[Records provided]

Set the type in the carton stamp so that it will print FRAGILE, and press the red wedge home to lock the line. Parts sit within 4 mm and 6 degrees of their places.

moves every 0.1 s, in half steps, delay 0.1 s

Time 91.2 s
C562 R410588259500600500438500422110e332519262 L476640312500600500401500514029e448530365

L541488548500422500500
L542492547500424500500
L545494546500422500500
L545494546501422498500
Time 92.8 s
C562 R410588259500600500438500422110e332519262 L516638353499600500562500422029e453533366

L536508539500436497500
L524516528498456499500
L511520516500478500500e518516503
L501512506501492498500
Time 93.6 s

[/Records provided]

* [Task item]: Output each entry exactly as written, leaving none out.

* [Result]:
Set the type in the carton stamp so that it will print FRAGILE, and press the red wedge home to lock the line. Parts sit within 4 mm and 6 degrees of their places.

moves every 0.1 s, in half steps, delay 0.1 s

Time 91.2 s
C562 R410588259500600500438500422110e332519262 L476640312500600500401500514029e448530365

L541488548500422500500
L542492547500424500500
L545494546500422500500
L545494546501422498500
Time 92.8 s
C562 R410588259500600500438500422110e332519262 L516638353499600500562500422029e453533366

L536508539500436497500
L524516528498456499500
L511520516500478500500e518516503
L501512506501492498500
Time 93.6 s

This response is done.